UNC Health Talk

The Delta Variant: Answers to Your Questions

The rapid spread of the highly contagious COVID-19 delta variant across the United States has health officials urging anyone not yet vaccinated to get a COVID-19 vaccine immediately.

“If you’re waiting for some magical moment to get vaccinated, this is it,” says UNC Health infectious diseases specialist David A. Wohl, MD. “If you’re not vaccinated, now’s the time to get vaccinated to protect yourself from this more infectious and probably more dangerous virus.”

We asked Dr. Wohl to answer common questions about the delta variant.

Why are public health officials worried about this variant?

Viruses are constantly changing, and new versions—called variants—often arise. COVID-19 is no different. Variants identified in the United Kingdom, South Africa, Brazil and India have emerged and are more contagious than the original coronavirus strain. Still, the three COVID-19 vaccines available in the United States have worked extremely well against them in preventing severe disease and hospitalizations.

The delta variant is especially contagious. It was first detected in India and led to a surge in COVID-19 hospitalizations and deaths across the world. It is the dominant strain of the virus in the United Kingdom and now accounts for half of the COVID-19 cases in the United States.

“The delta variant is more contagious, more spreadable, which makes it very dangerous because it’s more likely to find the people who are not vaccinated,” Dr. Wohl says. “As long as a relatively high portion of the population remains unvaccinated, the virus will continue to mutate to become more contagious.”

Do the vaccines work against the delta variant?

Research suggests the vaccines are effective against the delta variant, especially in preventing severe infections and death.

“Remember, vaccines aren’t meant to completely prevent infection or even mild cases. The goal of any vaccine is to keep you from getting very sick and needing to go to the hospital or dying if the virus enters your body,” Dr.

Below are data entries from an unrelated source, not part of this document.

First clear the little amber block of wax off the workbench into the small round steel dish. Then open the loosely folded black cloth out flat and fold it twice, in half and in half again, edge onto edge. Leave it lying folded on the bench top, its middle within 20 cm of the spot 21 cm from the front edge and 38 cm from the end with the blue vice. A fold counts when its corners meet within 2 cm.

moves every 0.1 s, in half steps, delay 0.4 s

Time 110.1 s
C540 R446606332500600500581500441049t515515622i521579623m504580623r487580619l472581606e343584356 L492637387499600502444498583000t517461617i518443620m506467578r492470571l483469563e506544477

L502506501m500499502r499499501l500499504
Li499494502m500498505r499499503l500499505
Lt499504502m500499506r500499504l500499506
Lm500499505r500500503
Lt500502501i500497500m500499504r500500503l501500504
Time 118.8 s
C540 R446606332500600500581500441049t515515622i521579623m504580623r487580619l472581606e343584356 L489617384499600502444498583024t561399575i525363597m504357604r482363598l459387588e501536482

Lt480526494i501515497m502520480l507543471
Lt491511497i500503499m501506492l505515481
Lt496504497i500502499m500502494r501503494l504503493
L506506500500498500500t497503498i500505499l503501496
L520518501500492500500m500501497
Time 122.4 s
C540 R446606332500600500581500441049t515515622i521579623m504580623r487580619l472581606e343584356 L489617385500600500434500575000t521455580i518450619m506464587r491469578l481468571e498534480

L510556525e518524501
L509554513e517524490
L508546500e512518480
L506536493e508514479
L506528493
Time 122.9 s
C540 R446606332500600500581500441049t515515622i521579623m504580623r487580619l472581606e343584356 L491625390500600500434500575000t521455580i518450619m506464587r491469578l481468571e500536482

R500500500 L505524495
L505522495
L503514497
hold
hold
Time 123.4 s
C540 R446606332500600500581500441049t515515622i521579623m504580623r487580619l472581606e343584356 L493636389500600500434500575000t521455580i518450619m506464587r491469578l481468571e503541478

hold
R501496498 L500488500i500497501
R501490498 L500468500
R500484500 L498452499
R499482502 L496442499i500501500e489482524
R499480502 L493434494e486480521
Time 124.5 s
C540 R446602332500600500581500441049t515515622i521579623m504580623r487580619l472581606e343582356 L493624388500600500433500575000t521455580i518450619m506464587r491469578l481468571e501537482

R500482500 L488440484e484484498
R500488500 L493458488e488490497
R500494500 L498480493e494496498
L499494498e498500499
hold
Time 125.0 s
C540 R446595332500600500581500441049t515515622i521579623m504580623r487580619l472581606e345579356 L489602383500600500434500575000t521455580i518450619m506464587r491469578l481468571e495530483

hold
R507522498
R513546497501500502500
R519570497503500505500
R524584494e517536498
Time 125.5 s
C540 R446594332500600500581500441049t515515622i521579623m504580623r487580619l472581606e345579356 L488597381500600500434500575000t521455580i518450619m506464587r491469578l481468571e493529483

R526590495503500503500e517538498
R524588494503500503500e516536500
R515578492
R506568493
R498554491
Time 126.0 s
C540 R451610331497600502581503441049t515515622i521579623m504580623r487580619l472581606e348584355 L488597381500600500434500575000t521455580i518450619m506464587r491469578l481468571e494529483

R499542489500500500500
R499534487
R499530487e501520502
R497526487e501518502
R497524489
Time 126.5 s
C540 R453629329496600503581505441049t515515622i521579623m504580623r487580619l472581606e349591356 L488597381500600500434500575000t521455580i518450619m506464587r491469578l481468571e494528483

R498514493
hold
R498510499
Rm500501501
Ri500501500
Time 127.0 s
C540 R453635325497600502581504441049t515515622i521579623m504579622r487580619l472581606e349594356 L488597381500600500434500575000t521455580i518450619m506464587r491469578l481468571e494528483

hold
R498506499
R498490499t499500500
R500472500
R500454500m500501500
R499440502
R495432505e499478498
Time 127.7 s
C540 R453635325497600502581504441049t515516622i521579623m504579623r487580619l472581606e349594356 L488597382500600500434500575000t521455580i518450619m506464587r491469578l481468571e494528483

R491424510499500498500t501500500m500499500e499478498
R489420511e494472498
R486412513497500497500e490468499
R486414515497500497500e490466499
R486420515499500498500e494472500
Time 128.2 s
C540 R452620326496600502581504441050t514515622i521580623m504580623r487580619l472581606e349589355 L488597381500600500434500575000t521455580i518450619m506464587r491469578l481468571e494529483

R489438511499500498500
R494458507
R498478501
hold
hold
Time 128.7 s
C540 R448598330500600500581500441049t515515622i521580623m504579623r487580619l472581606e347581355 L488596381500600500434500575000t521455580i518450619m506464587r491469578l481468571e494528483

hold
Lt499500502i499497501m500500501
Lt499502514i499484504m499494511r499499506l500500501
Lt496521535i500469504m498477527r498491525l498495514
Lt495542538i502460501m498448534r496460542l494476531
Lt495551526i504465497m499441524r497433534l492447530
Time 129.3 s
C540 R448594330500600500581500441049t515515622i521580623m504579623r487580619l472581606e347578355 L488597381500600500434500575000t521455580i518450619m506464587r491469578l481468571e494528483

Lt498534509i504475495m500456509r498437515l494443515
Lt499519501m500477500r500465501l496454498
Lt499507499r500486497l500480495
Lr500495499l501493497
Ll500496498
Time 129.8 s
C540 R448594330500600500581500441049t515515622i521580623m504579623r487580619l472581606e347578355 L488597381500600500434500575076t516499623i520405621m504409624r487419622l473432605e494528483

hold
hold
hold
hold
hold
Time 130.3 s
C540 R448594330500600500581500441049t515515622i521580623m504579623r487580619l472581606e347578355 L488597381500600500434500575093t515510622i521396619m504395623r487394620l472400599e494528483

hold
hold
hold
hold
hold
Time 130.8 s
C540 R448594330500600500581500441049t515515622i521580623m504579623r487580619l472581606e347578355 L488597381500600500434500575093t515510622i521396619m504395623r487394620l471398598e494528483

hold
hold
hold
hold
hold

Wohl says. “Based on the clinical research, the vaccines appear to do that.”

Recent studies looking at how well the antibodies of vaccinated people fight the delta variant suggest that all three vaccines available in the United States will protect against this virus. Also, a report from Public Health England found two doses of the Pfizer vaccine to be 96 percent effective against hospitalization for the delta variant in the United Kingdom, where nearly all COVID-19 cases are caused by the delta variant. That means almost all those people hospitalized with COVID-19 there are not vaccinated.

“Most breakthrough infections among those who are fully vaccinated tend to be mild or to occur without symptoms,” Dr. Wohl adds.

If I am fully vaccinated, can I still transmit the delta variant to others?

Healthcare officials aren’t sure yet whether a vaccinated carrier of COVID-19 can spread the virus to those who are not vaccinated, including children under age 12.

“Those who have been vaccinated almost certainly would have less virus in their system and therefore are probably less likely to transmit it to others,” Dr. Wohl says. “The duration that person is infectious is also likely shorter if they are vaccinated.”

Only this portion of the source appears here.